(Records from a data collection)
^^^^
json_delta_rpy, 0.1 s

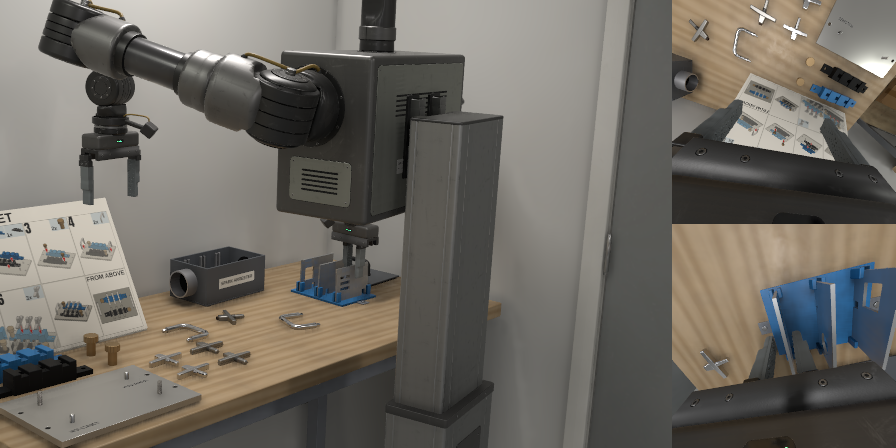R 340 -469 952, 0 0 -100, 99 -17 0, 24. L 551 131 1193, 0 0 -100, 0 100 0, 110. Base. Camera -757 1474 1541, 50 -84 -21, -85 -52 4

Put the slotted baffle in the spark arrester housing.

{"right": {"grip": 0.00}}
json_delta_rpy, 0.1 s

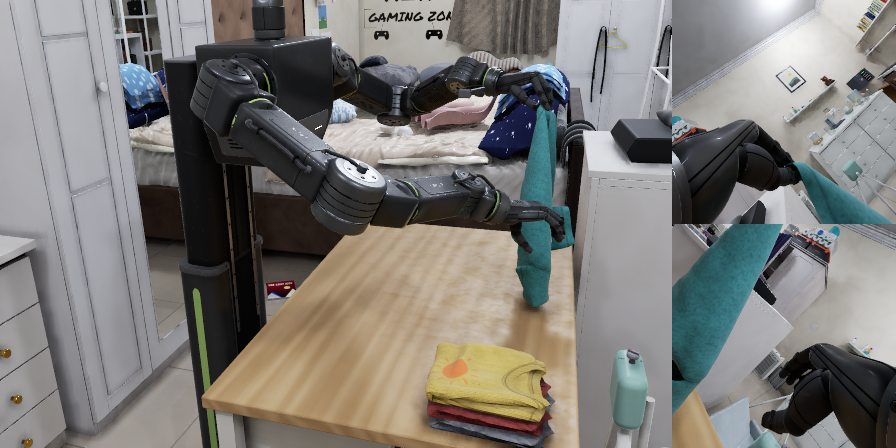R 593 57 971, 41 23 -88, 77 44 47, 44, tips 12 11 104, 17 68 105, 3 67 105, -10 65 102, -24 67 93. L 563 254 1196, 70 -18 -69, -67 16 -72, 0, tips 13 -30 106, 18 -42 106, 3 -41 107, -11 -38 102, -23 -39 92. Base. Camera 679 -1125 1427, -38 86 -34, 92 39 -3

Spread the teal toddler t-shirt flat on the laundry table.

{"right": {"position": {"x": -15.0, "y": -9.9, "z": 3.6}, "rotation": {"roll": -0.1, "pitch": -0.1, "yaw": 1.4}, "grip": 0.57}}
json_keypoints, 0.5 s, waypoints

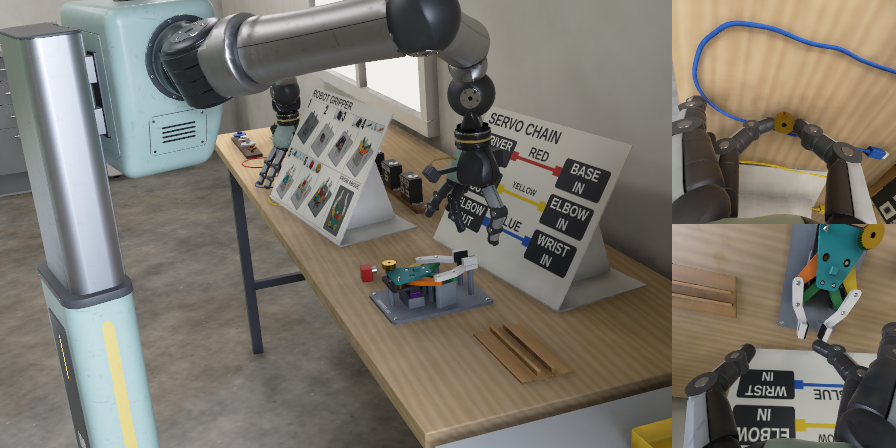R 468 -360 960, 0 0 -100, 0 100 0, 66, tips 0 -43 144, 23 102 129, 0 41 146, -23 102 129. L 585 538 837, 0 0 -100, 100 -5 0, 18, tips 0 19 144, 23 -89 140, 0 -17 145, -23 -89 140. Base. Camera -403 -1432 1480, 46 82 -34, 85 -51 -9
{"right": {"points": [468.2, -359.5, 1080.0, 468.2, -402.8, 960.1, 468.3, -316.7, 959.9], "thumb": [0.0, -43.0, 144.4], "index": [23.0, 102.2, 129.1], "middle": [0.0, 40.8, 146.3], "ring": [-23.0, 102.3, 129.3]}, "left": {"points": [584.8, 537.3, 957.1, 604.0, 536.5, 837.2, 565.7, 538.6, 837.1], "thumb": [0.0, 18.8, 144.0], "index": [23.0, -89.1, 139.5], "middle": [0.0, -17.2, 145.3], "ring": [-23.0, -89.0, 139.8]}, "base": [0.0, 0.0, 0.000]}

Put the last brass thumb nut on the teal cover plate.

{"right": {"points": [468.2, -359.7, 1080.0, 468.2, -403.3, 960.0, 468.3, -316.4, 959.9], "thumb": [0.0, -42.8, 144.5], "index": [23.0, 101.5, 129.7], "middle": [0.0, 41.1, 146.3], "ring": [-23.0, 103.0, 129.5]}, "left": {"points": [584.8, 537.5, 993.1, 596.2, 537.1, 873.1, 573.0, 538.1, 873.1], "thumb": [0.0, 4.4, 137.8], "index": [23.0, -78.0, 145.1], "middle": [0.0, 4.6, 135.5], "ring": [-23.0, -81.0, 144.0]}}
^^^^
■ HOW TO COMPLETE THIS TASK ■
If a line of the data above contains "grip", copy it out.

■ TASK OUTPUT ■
{"right": {"grip": 0.00}}
{"right": {"position": {"x": -15.0, "y": -9.9, "z": 3.6}, "rotation": {"roll": -0.1, "pitch": -0.1, "yaw": 1.4}, "grip": 0.57}}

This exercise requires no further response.